1831.-Feb. 28-The Rev. Mr. Willis, residing in Rossbercon, in this county, WAS PELTED, and HIS CARRIAGE SHATTERED, on his return home from this city. Sept. 24-The steward of the Rev. David Seymour, near Bosagher, MURDERED. The steward of the Rev. Mr. Peacock, of Moate, FIRED at.

1832.-Jan. 24-The Rev. Irwin Whitty, rector of Golden, in the diocese of Cashel, STONED TO DEATH, on his return home from the sick-bed of one of his parishioners. Oct. 25-The Rev. George Huston, rector of Feighcullen, near Naas, was SHOT in his own lawn, while overseeing some of his workmen. Dec. 14-The Rev. Mr. Fergusson, Timoleague, Cork, on his way to Bandon, was attacked by a number of persons. The unfortunate gentleman sought refuge in a house, but he was dragged out and MURDERED. Sept. 9-As the Rev. N. H. Mandeville, curate of Kilbeacon parish, was on his way to Mullinavat, he was met by a party of ruffians who made a furious attack upon him. They PELTED STONES after him, some of which struck the horse on which he rode, and knocked the animal down. Oct. 2-The eldest son of the Rev. M. Goold, rector of Borrisokeane, County Tipperary, was DREADFULLY BEATEN and LEFT FOR DEAD, near Moate. Oct. 20-The house of the Rev. John Kearney, of Bamfort, attacked; the door broken open, several articles of furniture destroyed, and fire-arms taken. Dec. 14-The Rev. Charles Caulfield was met by five ruffians close to the demesne of Woodsgift, one of whom KNOCKED Mr. Caulfield OFF HIS HORSE BY THE BLOW OF A STONE. Same date-The same evening, the house of the Rev. Mr. Lloyd, of Powertown, was attacked. Several shots WERE FIRED into it, but no entrance was effected.

1833.-Sept. 2-The Rev. Wm. Scott, rector, FIRED ON at Pallasgreen, county Tipperary. Two of the party afterwards taken by Mr. Scott and his sons. October 9-Several trees, the property of the Rev. Mr. Clarke, of Shronehill, county Tipperary, destroyed. October 29-The Rev. Thomas Caulfield, on his return from Waterstown, county Tipperary, was PELTED WITH STONES. He escaped unhurt; a stone 4lbs. weight burst in one of the panels of his gig. Dec. 20-Rev. Mr. Ferguson, on his way from Tallow to Carlow on a jaunting car, was pursued and PELTED WITH STONES by a gang of ruffians. 26-The steward of the Rev. Henry Stannard, of Ballydowell, in this county, WAYLAID AND BEATEN by three men.

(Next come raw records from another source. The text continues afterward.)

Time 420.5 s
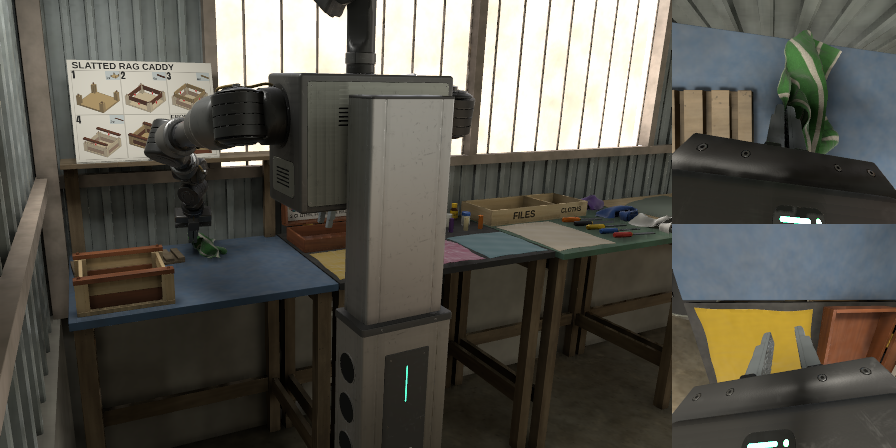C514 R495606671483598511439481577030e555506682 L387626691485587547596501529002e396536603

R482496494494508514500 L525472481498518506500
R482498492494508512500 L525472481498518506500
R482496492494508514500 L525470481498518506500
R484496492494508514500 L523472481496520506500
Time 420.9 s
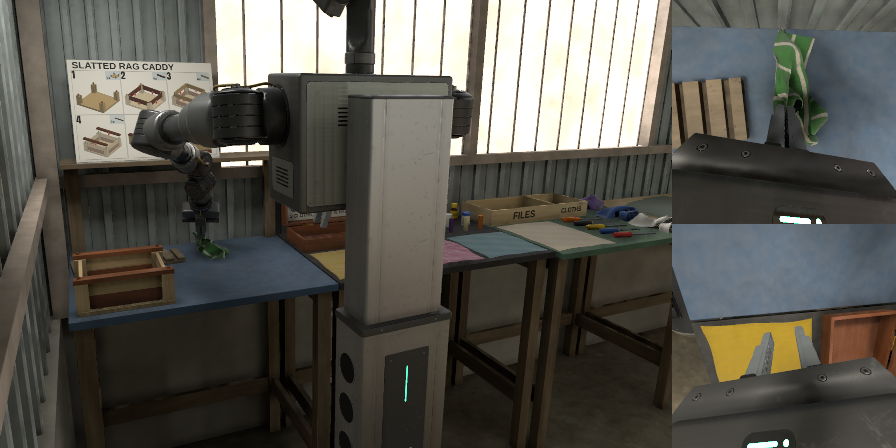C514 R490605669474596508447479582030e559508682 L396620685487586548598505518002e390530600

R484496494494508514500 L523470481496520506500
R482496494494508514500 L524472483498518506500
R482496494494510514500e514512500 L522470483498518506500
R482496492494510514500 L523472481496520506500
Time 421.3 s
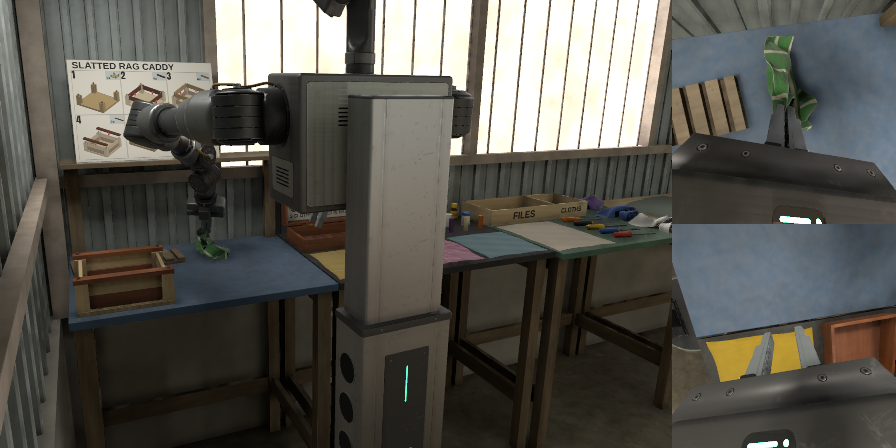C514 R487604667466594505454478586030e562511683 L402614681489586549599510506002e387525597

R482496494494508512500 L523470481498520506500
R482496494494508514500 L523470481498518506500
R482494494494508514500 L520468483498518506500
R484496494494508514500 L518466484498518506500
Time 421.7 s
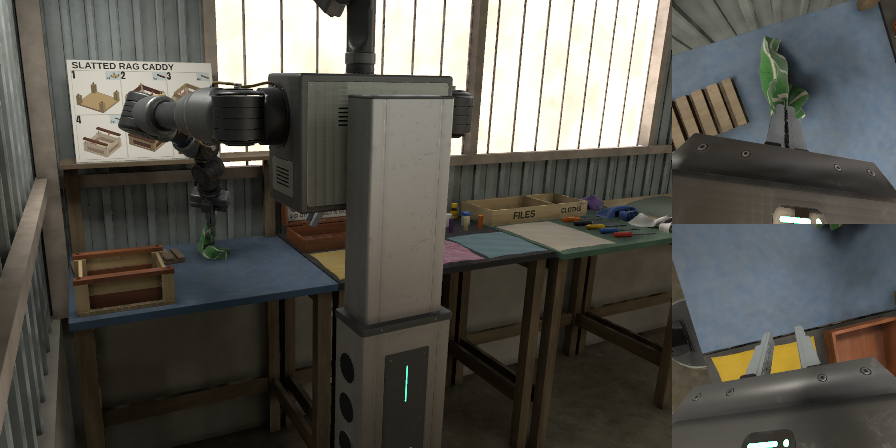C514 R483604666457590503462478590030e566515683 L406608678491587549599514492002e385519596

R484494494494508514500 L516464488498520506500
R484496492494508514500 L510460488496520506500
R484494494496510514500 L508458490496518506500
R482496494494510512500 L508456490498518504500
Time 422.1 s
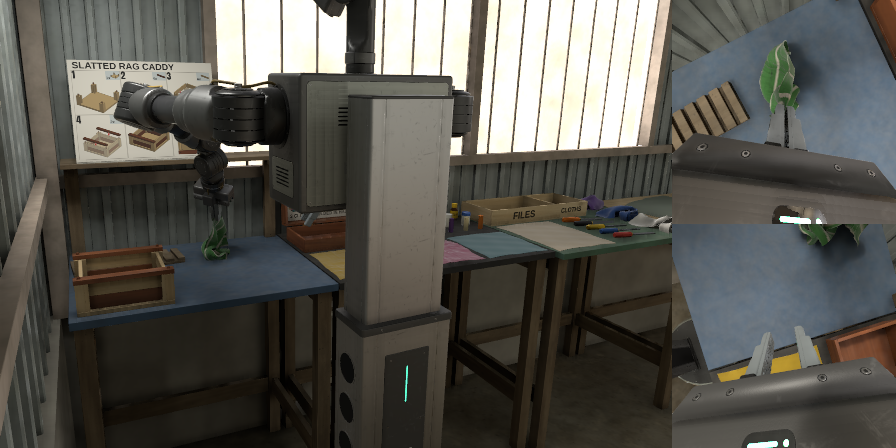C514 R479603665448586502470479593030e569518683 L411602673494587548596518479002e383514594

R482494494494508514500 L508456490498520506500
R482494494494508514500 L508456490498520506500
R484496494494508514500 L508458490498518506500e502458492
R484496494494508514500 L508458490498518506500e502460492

1834.-Jan. 7-The Rev. Mr. Whitty, surrounded by a mob, who threatened to murder him and his servant. Being well mounted, they escaped. Jan. 25-The steward of the Rev. John Spray attacked; several SHOTS FIRED in his house. Feb. 23-The Rev, A. Armstrong, on his way to Ballyphilip, county Tipperary, FIRED AT, but escaped. March 7-A SHOT FIRED through the drawing-room window of the Rev. Lloyd, rector of Fennor, co. Tipperary.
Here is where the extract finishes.